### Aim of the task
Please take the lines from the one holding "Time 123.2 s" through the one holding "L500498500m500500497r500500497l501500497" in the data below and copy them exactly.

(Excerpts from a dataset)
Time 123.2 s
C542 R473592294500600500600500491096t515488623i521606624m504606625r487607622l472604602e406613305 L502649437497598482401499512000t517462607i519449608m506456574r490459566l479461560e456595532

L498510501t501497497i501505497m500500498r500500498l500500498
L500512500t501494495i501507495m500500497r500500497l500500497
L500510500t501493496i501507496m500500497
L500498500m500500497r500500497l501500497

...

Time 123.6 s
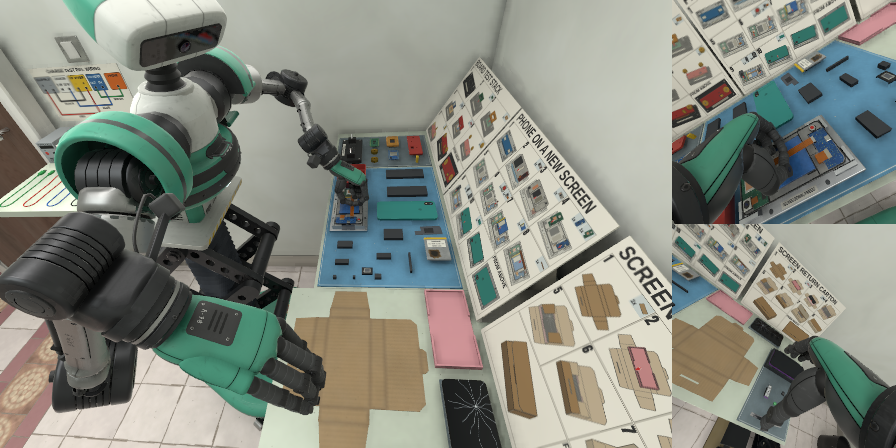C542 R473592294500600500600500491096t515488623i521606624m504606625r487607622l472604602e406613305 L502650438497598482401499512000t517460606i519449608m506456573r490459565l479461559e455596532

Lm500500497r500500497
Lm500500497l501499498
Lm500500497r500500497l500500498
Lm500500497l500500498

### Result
Time 123.2 s
C542 R473592294500600500600500491096t515488623i521606624m504606625r487607622l472604602e406613305 L502649437497598482401499512000t517462607i519449608m506456574r490459566l479461560e456595532

L498510501t501497497i501505497m500500498r500500498l500500498
L500512500t501494495i501507495m500500497r500500497l500500497
L500510500t501493496i501507496m500500497
L500498500m500500497r500500497l501500497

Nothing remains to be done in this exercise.